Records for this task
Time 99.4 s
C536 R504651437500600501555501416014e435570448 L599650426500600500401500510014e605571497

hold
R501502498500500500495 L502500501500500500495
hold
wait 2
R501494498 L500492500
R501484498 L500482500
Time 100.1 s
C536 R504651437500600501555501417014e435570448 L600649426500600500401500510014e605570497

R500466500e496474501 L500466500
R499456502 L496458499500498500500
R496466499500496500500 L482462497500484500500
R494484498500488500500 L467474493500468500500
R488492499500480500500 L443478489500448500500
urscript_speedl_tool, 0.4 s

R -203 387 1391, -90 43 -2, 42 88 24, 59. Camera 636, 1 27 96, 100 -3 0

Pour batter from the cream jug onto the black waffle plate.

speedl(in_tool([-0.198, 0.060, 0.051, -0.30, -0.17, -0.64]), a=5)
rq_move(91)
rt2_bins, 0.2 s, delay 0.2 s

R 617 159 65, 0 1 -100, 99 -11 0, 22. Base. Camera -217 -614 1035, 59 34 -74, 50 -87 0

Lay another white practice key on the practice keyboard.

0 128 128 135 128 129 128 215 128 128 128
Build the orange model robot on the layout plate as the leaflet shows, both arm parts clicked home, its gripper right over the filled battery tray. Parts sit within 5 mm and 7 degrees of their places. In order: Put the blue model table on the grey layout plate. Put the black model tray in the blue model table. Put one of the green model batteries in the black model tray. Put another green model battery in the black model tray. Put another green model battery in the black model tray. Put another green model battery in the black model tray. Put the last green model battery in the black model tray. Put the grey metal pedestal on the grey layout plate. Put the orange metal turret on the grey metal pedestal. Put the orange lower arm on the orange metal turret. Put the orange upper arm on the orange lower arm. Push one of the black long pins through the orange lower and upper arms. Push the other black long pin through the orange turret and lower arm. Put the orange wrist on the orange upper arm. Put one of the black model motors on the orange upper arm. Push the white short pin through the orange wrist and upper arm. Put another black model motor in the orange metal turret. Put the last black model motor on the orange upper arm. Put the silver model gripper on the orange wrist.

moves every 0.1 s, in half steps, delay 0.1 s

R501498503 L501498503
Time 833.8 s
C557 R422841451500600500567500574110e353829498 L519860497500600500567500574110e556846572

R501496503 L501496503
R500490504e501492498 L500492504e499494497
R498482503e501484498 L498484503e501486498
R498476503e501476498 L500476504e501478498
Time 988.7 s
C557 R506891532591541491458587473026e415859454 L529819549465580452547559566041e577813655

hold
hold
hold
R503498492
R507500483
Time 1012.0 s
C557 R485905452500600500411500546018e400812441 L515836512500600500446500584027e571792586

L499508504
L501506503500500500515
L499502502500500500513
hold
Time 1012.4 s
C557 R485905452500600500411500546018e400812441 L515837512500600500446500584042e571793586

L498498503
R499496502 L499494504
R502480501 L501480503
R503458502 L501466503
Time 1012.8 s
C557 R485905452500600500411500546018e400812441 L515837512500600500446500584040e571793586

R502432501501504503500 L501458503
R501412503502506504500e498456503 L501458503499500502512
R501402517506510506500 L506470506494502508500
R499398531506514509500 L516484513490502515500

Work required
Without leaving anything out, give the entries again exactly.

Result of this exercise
Time 99.4 s
C536 R504651437500600501555501416014e435570448 L599650426500600500401500510014e605571497

hold
R501502498500500500495 L502500501500500500495
hold
wait 2
R501494498 L500492500
R501484498 L500482500
Time 100.1 s
C536 R504651437500600501555501417014e435570448 L600649426500600500401500510014e605570497

R500466500e496474501 L500466500
R499456502 L496458499500498500500
R496466499500496500500 L482462497500484500500
R494484498500488500500 L467474493500468500500
R488492499500480500500 L443478489500448500500
urscript_speedl_tool, 0.4 s

R -203 387 1391, -90 43 -2, 42 88 24, 59. Camera 636, 1 27 96, 100 -3 0

Pour batter from the cream jug onto the black waffle plate.

speedl(in_tool([-0.198, 0.060, 0.051, -0.30, -0.17, -0.64]), a=5)
rq_move(91)
rt2_bins, 0.2 s, delay 0.2 s

R 617 159 65, 0 1 -100, 99 -11 0, 22. Base. Camera -217 -614 1035, 59 34 -74, 50 -87 0

Lay another white practice key on the practice keyboard.

0 128 128 135 128 129 128 215 128 128 128
Build the orange model robot on the layout plate as the leaflet shows, both arm parts clicked home, its gripper right over the filled battery tray. Parts sit within 5 mm and 7 degrees of their places. In order: Put the blue model table on the grey layout plate. Put the black model tray in the blue model table. Put one of the green model batteries in the black model tray. Put another green model battery in the black model tray. Put another green model battery in the black model tray. Put another green model battery in the black model tray. Put the last green model battery in the black model tray. Put the grey metal pedestal on the grey layout plate. Put the orange metal turret on the grey metal pedestal. Put the orange lower arm on the orange metal turret. Put the orange upper arm on the orange lower arm. Push one of the black long pins through the orange lower and upper arms. Push the other black long pin through the orange turret and lower arm. Put the orange wrist on the orange upper arm. Put one of the black model motors on the orange upper arm. Push the white short pin through the orange wrist and upper arm. Put another black model motor in the orange metal turret. Put the last black model motor on the orange upper arm. Put the silver model gripper on the orange wrist.

moves every 0.1 s, in half steps, delay 0.1 s

R501498503 L501498503
Time 833.8 s
C557 R422841451500600500567500574110e353829498 L519860497500600500567500574110e556846572

R501496503 L501496503
R500490504e501492498 L500492504e499494497
R498482503e501484498 L498484503e501486498
R498476503e501476498 L500476504e501478498
Time 988.7 s
C557 R506891532591541491458587473026e415859454 L529819549465580452547559566041e577813655

hold
hold
hold
R503498492
R507500483
Time 1012.0 s
C557 R485905452500600500411500546018e400812441 L515836512500600500446500584027e571792586

L499508504
L501506503500500500515
L499502502500500500513
hold
Time 1012.4 s
C557 R485905452500600500411500546018e400812441 L515837512500600500446500584042e571793586

L498498503
R499496502 L499494504
R502480501 L501480503
R503458502 L501466503
Time 1012.8 s
C557 R485905452500600500411500546018e400812441 L515837512500600500446500584040e571793586

R502432501501504503500 L501458503
R501412503502506504500e498456503 L501458503499500502512
R501402517506510506500 L506470506494502508500
R499398531506514509500 L516484513490502515500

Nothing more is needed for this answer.